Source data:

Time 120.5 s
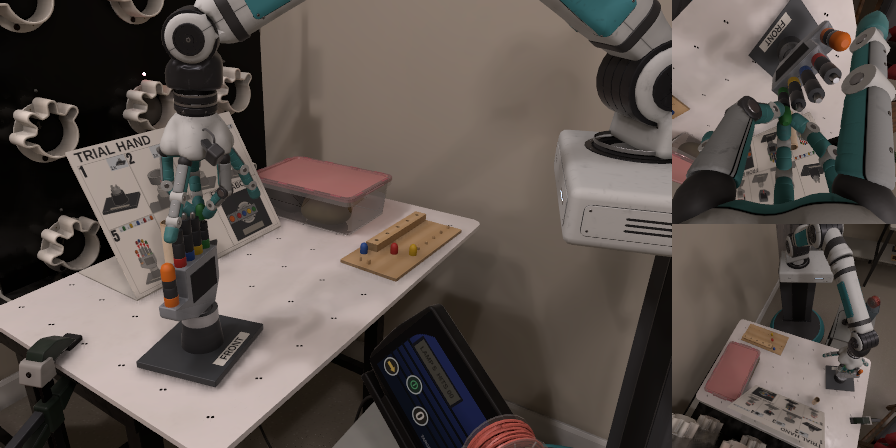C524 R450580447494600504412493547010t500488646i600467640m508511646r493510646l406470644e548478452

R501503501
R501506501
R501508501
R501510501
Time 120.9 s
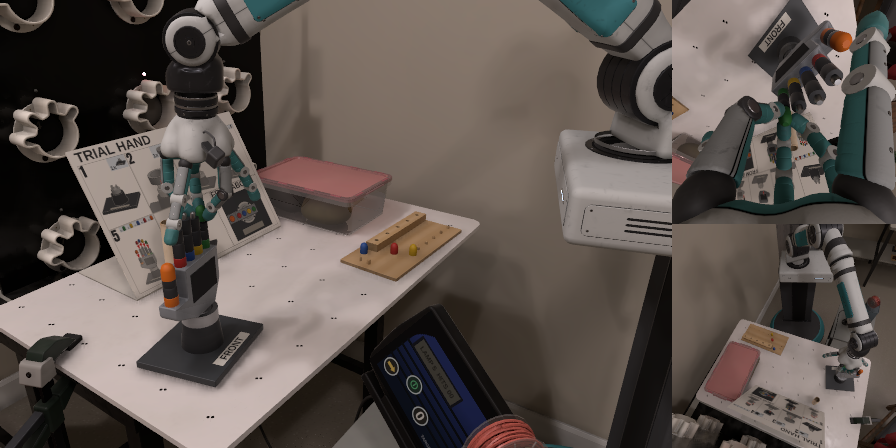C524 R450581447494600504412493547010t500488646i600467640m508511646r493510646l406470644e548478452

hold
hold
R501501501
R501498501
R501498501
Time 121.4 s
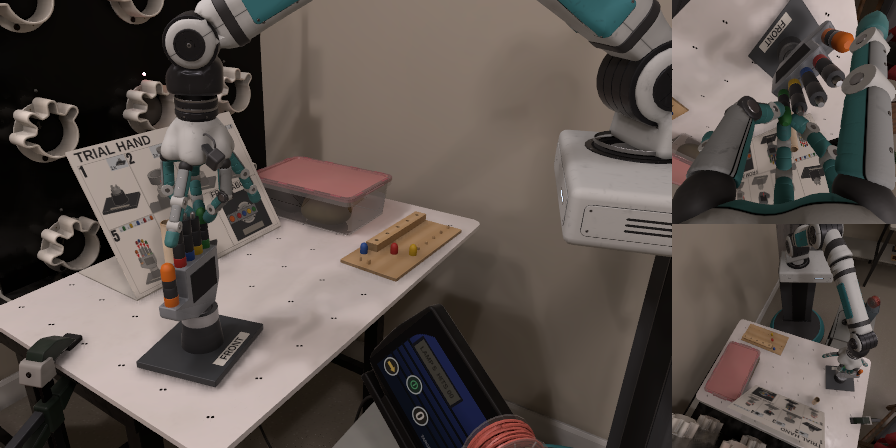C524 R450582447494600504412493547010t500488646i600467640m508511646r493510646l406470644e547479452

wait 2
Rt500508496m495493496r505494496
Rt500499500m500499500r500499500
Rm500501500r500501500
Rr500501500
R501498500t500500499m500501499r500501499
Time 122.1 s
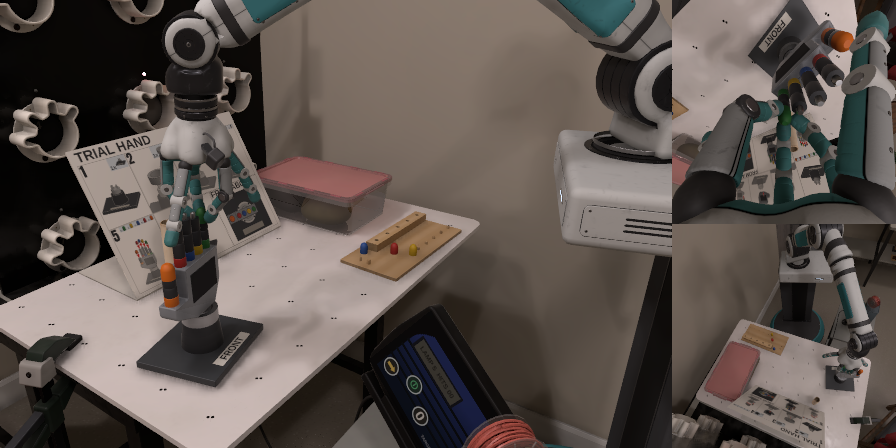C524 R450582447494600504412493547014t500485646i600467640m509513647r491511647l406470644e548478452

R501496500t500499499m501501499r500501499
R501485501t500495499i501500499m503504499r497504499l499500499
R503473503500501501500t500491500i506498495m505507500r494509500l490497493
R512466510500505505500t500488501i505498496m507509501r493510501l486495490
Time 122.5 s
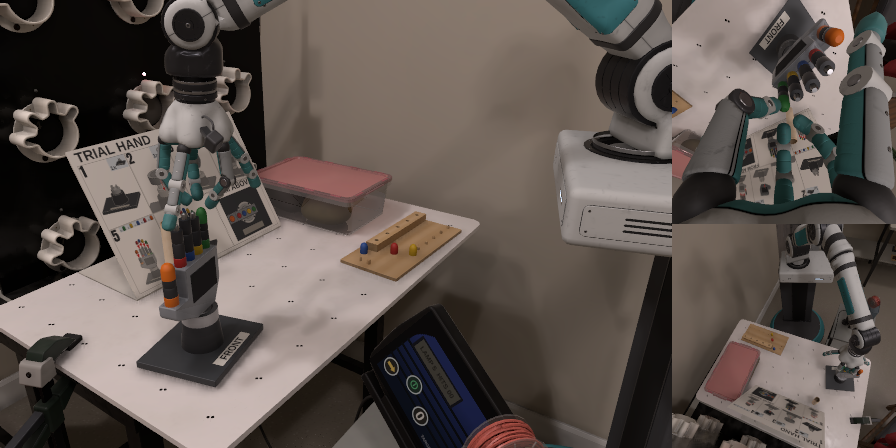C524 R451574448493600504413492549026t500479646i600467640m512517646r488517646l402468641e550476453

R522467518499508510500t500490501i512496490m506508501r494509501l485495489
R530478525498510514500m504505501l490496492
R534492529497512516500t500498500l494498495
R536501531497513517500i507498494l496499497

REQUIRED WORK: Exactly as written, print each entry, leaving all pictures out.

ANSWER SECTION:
Time 120.5 s
C524 R450580447494600504412493547010t500488646i600467640m508511646r493510646l406470644e548478452

R501503501
R501506501
R501508501
R501510501
Time 120.9 s
C524 R450581447494600504412493547010t500488646i600467640m508511646r493510646l406470644e548478452

hold
hold
R501501501
R501498501
R501498501
Time 121.4 s
C524 R450582447494600504412493547010t500488646i600467640m508511646r493510646l406470644e547479452

wait 2
Rt500508496m495493496r505494496
Rt500499500m500499500r500499500
Rm500501500r500501500
Rr500501500
R501498500t500500499m500501499r500501499
Time 122.1 s
C524 R450582447494600504412493547014t500485646i600467640m509513647r491511647l406470644e548478452

R501496500t500499499m501501499r500501499
R501485501t500495499i501500499m503504499r497504499l499500499
R503473503500501501500t500491500i506498495m505507500r494509500l490497493
R512466510500505505500t500488501i505498496m507509501r493510501l486495490
Time 122.5 s
C524 R451574448493600504413492549026t500479646i600467640m512517646r488517646l402468641e550476453

R522467518499508510500t500490501i512496490m506508501r494509501l485495489
R530478525498510514500m504505501l490496492
R534492529497512516500t500498500l494498495
R536501531497513517500i507498494l496499497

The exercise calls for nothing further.